Another trick that works is to capture the split characters, which places them also in @fields and makes [pos] advance beyond them. Since all but probably the last group match, the normal split results mostly don't contain anything, so we need to filter out false elements with [grep]:

my $string = join '', a..z;

my @fields = grep {$_} split /(.{3})/, $string;

print "@fields\n";

__END__
abc def ghi jkl mno pqr stu vwx yz

After Compline,
Zaxo

Re^2: Using split() to divide a string by length
created: 2006-04-13 15:51:08
Your grep should be grep { defined }.

Jeff japhy Pinyan, P.L., P.M., P.O.D, X.S.: Perl, regex, and perl hacker
How can we ever be the sold short or the cheated, we who for every service have long ago been overpaid? ~~ Meister Eckhart
Re^3: Using split() to divide a string by length
created: 2006-04-13 16:58:34

Yep, I tried with [defined] first because that's the way I thought it worked, too. With that, the result of mine is,

 abc  def  ghi  jkl  mno  pqr  stu  vwx yz
Note the extra spaces, indicating that there are defined empty strings instead of [undef]s in those positions.

After Compline,
Zaxo

Re^4: Using split() to divide a string by length
created: 2006-04-13 17:06:48
Then grep length, ... is needed.
Re: Using split() to divide a string by length
created: 2006-04-13 16:08:05

I find [unpack] more suitable for this task.

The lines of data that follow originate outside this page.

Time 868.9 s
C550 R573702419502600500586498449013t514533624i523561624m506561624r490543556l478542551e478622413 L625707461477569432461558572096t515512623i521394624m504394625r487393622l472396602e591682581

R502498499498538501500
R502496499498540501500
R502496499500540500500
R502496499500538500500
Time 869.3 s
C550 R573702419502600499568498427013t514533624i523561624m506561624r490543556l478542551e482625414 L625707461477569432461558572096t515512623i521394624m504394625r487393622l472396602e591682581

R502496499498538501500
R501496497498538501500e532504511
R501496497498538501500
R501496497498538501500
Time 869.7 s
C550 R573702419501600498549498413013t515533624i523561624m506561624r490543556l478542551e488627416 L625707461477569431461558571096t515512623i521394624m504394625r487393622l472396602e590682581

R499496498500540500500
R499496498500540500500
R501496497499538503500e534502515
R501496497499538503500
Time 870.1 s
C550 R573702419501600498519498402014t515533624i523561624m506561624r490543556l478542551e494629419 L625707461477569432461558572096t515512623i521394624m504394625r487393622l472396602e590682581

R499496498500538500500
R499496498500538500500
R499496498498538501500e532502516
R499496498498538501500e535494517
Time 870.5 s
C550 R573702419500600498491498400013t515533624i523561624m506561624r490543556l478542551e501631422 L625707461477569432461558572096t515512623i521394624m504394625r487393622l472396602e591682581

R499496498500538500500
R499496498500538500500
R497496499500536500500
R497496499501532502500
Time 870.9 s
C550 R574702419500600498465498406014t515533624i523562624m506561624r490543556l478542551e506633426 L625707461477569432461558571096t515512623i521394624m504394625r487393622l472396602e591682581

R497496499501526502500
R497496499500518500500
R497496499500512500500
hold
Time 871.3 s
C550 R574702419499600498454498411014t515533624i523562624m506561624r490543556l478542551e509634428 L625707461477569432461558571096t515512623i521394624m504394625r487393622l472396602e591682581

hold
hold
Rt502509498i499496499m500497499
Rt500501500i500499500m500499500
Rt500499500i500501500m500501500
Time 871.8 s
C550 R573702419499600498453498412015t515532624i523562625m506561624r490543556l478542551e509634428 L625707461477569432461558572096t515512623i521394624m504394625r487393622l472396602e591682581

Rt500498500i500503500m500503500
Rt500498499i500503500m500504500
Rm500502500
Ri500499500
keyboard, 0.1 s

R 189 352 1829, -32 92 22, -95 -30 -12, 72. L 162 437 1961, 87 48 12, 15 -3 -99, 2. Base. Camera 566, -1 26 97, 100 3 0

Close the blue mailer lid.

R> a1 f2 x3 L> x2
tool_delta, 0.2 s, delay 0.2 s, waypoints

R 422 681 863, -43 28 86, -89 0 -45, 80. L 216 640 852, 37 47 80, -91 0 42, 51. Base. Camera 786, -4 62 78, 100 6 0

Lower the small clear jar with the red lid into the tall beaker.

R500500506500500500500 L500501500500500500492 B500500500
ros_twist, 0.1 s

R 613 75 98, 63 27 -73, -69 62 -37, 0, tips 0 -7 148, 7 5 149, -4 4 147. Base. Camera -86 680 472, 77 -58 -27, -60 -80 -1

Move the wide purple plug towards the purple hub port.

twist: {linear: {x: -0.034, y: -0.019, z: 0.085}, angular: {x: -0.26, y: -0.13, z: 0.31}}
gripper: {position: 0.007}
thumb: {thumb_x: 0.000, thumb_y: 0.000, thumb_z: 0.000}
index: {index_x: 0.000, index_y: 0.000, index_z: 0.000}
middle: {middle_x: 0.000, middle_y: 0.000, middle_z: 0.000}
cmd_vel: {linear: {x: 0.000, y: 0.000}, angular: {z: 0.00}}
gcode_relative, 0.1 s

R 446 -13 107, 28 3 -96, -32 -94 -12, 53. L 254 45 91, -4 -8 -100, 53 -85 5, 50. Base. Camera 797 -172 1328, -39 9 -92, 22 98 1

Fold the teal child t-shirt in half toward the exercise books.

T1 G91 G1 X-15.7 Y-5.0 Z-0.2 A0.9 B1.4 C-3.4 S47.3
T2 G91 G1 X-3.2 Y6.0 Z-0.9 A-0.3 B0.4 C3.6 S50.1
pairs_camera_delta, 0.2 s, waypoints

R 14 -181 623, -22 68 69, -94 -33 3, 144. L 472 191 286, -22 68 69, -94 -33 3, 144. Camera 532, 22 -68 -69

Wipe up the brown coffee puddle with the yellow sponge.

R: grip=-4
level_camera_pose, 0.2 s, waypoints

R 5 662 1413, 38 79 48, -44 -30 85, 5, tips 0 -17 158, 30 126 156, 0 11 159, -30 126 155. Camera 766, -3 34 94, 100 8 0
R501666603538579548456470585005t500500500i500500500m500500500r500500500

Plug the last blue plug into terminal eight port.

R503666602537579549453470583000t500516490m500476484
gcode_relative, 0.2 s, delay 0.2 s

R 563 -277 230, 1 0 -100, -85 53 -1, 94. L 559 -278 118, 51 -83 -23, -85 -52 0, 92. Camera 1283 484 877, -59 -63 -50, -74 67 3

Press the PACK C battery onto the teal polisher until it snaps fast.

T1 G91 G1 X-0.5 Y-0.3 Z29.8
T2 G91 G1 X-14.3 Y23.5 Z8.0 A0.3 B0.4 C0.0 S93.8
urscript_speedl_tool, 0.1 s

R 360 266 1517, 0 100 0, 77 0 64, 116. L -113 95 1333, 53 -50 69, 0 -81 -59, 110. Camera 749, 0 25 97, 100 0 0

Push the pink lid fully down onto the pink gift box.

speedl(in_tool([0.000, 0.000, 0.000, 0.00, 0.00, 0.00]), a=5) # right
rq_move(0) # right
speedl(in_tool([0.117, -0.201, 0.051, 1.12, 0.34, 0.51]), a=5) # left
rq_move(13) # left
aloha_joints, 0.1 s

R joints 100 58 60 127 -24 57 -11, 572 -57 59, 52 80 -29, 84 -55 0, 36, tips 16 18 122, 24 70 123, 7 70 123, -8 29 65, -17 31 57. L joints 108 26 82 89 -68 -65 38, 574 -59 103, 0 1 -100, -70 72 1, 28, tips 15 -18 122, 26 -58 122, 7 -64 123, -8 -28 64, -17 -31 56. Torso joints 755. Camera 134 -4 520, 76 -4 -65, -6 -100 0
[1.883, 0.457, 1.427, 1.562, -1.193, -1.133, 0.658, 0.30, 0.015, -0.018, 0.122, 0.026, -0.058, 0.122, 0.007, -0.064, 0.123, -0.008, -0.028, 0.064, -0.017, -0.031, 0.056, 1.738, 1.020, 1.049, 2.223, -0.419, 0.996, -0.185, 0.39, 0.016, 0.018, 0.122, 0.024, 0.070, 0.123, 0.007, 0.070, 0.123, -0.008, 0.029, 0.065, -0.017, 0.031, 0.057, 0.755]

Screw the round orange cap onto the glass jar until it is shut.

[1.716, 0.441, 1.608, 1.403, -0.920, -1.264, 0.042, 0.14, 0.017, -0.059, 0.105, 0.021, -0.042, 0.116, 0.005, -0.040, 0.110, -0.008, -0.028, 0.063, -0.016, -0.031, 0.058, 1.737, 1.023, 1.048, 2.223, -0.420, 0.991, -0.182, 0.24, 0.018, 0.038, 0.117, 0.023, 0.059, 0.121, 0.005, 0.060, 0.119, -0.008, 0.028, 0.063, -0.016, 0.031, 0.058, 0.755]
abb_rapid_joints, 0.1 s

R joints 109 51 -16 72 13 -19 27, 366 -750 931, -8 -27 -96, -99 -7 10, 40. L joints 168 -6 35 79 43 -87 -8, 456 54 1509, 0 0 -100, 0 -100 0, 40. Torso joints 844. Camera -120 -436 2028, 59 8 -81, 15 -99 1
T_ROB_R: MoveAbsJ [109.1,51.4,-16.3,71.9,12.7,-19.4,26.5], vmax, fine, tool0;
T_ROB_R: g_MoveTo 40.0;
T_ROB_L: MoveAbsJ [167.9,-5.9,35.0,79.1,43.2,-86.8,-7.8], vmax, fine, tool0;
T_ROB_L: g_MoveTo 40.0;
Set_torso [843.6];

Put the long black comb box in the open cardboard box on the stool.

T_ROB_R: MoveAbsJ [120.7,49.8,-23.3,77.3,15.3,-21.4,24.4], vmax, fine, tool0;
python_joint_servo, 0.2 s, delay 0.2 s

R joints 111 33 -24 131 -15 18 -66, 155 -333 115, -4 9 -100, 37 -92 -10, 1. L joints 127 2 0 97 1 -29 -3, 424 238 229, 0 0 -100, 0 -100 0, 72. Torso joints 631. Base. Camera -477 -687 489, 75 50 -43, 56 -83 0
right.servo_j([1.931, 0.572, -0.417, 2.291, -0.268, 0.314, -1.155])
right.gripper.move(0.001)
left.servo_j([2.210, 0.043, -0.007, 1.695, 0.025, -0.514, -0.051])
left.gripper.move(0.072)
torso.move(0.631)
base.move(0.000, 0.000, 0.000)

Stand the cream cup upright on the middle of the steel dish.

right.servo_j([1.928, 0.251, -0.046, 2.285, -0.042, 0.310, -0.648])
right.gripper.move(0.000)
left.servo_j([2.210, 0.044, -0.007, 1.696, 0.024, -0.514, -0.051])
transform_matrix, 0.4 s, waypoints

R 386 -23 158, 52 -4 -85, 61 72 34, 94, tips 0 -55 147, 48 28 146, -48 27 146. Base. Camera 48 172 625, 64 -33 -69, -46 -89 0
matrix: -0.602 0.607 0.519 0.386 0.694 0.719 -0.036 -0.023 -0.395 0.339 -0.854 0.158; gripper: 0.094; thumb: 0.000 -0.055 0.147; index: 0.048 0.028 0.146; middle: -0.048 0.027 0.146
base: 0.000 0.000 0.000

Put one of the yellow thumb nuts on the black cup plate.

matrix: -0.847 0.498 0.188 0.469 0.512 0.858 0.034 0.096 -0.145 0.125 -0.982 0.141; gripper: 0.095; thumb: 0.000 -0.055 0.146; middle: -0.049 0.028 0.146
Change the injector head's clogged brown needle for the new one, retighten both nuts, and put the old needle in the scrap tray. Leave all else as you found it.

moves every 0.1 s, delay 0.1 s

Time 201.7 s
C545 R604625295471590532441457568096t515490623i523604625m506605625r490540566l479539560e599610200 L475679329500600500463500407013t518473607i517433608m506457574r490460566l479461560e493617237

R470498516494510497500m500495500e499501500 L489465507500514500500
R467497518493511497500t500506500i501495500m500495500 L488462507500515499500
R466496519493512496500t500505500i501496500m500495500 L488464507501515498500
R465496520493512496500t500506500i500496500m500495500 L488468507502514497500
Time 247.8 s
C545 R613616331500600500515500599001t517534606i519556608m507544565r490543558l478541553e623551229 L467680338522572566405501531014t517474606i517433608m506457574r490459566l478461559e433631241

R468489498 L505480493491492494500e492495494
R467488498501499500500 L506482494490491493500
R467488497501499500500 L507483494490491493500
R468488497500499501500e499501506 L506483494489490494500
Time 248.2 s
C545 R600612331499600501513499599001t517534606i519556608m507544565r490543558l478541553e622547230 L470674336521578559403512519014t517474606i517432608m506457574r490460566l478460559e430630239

print for unpack '(A3)*', "abcdefghi";;
abc
def
ghi

Examine what is said, not who speaks -- Silence betokens consent -- Love the truth but pardon error.
Lingua non convalesco, consenesco et abolesco. -- Rule 1 has a caveat! -- Who broke the cabal?
"Science is about questioning the status quo. Questioning authority".
In the absence of evidence, opinion is indistinguishable from prejudice.
Re^2: Using split() to divide a string by length
created: 2006-04-13 16:09:38
Note: Parens requires Perl 5.8.0.
Re^3: Using split() to divide a string by length
created: 2006-04-13 17:24:46

Yep, I know. I remember it it being added.

I also remember it from the last time you told me.

And the time before that.

So, what is your point?

  • I can't use parens in pack/unpack templates because it's only been available for 4 years*?
  • I shouldn't mention my preference for a solution because it's only been available for the last 8 releases?
  • Everytime I suggest a solution that uses a feature that isn't available in every build of perl, I should add a footnote that ikegami has (unnecessarily) reminded me that this feature has only been available for the last 8 releases and 4 years*?

I know, I know. You're just "expanding knowledge".

Perhaps you should also consider adding footnotes to all your posts that use or recommend other features that have not been around forever? Like say, the 3-arg open; or even hashes?

(*) For the pedantic, 3 years, 8 months, 16 days 4 hours (approx. at the time of posting).


Examine what is said, not who speaks -- Silence betokens consent -- Love the truth but pardon error.
Lingua non convalesco, consenesco et abolesco. -- Rule 1 has a caveat! -- Who broke the cabal?
"Science is about questioning the status quo. Questioning authority".
In the absence of evidence, opinion is indistinguishable from prejudice.
Re^4: Using split() to divide a string by length
created: 2006-04-13 17:34:46

See Re: Version, version, why change the version..

Re^5: Using split() to divide a string by length
created: 2006-04-13 17:55:42

So now I'm gonna ask you the same question. What is your point?

Are you seriously suggesting that no post on PM can mention the use of a 5.8.x feature?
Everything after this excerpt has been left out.